The aim of this study was to determine whether differences between manufacturer of mammogram images effects performance of artificial intelligence tools for classifying breast density. Processed mammograms from 10,156 women were used to train and validate three deep learning algorithms using three retrospective datasets: Hologic, General Electric, Mixed (equal numbers of Hologic, General Electric and Siemens images) and tested on four independent witheld test sets (Hologic, General Electric, Mixed and Siemens).
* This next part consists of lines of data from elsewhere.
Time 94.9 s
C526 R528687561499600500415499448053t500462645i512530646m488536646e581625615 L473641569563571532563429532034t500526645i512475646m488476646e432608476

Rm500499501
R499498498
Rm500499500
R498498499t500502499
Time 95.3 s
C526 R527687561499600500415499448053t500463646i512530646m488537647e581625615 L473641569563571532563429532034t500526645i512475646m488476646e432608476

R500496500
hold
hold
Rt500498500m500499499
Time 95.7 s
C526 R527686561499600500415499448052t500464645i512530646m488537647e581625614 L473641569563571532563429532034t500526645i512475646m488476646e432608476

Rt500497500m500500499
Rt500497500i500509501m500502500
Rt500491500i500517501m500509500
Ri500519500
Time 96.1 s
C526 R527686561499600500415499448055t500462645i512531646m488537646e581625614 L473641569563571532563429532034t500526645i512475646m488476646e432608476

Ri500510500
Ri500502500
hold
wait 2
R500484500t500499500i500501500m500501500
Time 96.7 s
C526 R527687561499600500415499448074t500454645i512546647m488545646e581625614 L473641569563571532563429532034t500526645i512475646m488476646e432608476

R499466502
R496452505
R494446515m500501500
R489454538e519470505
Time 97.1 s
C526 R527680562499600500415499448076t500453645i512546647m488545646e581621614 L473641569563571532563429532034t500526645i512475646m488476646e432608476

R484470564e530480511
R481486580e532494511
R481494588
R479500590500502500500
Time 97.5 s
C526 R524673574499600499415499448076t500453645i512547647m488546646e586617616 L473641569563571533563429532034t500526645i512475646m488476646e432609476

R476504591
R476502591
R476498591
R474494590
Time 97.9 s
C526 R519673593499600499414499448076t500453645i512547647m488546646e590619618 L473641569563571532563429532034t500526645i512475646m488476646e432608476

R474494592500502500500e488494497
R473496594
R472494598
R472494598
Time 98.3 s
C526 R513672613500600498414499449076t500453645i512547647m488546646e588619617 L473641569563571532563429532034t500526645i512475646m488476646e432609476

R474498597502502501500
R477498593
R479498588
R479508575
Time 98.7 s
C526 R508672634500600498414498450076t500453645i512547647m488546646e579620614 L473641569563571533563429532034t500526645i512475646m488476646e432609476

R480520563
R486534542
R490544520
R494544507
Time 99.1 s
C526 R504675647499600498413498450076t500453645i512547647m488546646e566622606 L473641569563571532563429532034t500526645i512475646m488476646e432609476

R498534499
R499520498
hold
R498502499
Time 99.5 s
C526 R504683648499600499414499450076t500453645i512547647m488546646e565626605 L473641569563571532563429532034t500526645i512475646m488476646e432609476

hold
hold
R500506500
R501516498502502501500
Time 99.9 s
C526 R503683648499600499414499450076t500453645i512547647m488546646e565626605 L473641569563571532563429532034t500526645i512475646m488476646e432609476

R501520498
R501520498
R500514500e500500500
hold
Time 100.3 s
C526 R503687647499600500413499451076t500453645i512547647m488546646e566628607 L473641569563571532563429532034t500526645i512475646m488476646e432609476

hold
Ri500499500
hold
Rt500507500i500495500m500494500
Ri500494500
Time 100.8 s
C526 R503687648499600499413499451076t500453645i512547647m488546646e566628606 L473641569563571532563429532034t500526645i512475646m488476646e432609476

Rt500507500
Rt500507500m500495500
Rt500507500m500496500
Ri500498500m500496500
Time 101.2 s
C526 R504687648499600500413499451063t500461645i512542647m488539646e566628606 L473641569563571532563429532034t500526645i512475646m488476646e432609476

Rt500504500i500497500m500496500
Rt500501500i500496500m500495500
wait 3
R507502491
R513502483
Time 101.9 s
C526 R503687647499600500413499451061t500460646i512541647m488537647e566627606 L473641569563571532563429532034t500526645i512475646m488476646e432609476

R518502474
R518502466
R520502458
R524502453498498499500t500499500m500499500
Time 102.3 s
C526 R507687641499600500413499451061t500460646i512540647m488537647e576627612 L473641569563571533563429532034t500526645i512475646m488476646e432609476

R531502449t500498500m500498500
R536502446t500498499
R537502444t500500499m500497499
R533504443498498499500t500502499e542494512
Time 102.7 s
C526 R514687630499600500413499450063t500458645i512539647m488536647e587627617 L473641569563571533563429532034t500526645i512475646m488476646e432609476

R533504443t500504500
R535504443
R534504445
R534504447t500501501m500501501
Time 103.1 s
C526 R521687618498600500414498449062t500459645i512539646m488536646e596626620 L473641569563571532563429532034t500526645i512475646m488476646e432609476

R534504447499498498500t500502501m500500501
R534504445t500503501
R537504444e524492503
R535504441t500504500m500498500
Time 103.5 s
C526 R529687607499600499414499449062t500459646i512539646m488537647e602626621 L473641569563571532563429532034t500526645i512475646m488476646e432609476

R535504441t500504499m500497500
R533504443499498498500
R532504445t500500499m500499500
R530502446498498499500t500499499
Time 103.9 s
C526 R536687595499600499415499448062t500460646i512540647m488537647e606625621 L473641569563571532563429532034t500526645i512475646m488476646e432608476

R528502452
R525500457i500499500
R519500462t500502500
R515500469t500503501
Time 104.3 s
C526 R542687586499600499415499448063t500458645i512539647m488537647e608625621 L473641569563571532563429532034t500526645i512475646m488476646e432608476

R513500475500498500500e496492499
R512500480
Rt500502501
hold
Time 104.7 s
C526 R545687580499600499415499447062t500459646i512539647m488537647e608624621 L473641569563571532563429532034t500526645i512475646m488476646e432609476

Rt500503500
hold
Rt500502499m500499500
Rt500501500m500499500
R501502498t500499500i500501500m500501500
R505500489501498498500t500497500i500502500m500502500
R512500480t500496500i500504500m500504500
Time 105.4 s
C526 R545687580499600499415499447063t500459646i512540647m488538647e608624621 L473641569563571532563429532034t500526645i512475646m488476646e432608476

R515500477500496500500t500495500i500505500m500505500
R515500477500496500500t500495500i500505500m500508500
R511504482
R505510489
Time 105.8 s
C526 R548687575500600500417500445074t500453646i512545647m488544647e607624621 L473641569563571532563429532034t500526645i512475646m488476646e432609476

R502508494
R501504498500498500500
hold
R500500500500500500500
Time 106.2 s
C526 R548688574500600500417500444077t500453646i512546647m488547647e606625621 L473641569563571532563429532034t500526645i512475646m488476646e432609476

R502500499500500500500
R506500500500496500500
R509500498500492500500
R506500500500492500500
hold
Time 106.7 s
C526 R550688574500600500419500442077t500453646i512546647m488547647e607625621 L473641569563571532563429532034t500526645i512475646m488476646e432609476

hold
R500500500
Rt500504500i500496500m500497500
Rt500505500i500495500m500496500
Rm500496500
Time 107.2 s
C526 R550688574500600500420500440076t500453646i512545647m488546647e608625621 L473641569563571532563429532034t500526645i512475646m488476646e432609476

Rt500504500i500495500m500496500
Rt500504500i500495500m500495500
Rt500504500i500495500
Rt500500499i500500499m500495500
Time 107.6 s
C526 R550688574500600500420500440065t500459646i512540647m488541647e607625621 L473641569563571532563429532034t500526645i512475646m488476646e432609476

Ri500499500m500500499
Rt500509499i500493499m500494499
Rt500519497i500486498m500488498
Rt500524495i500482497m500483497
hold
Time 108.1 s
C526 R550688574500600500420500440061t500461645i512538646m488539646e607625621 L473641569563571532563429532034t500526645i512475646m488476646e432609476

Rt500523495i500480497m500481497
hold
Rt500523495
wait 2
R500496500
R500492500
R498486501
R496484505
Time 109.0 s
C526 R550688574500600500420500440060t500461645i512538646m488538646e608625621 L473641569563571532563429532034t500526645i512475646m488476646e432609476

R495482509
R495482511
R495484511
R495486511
The area under the receiver operating characteristic curve (AUC) was compared. Women aged 47-73 with normal breasts (routine recall - no cancer) and Volpara ground truth were selected from the OPTIMAM Mammography Image Database for the years 2012-2015. 95 % confidence intervals are used for significance testing in the results with a Bayesian Signed Rank test used to rank the overall performance of the models. Best single test performance is seen when a model is trained and tested on images from a single manufacturer (Hologic train/test: 0.98 and General Electric train/test: 0.97), however the same models performed significantly worse on any other manufacturer images (General Electric AUCs: 0.68 & 0.63; Hologic AUCs: 0.56 & 0.90). The model trained on the mixed dataset exhibited the best overall performance. Better performance occurs when training and test sets contain the same manufacturer distributions and better generalisation occurs when more manufacturers are included in training. Models in clinical use should be trained on data representing the different vendors of mammogram machines used across screening programs. This is clinically relevant as models will be impacted by changes and upgrades to mammogram machines in screening centres.

查看原文本刊更多论文

评估人工智能在乳房x光检查制造商中的推广。

本研究的目的是确定乳房x线照片制造商之间的差异是否会影响人工智能工具对乳腺密度分类的性能。来自10,156名女性的处理后的乳房x光照片用于训练和验证三种深度学习算法，使用三个回顾性数据集：Hologic、General Electric、Mixed （Hologic、General Electric和Siemens图像的数量相等），并在四个独立的保留测试集（Hologic、General Electric、Mixed和Siemens）上进行测试。比较了受者工作特征曲线下面积。从2012-2015年OPTIMAM乳房摄影图像数据库中选择年龄在47-73岁，乳房正常（常规回忆-无癌症）和Volpara基础真相的女性。95%置信区间用于结果的显著性检验，贝叶斯符号秩检验用于对模型的整体性能进行排序。当模型在来自单一制造商的图像上进行训练和测试时，可以看到最佳的单次测试性能（Hologic训练/测试：0.98，通用电气训练/测试：0.97），但是相同的模型在任何其他制造商的图像上表现明显较差(通用电气auc: 0.68和0.63；Hologic auc: 0.56 & 0.90)。在混合数据集上训练的模型表现出最好的综合性能。当训练集和测试集包含相同的制造商分布时，会产生更好的性能；当训练中包含更多的制造商时，会产生更好的泛化。临床使用的模型应该根据代表筛查项目中使用的乳房x光机的不同供应商的数据进行训练。这与临床相关，因为模型将受到筛查中心乳房x光机的变化和升级的影响。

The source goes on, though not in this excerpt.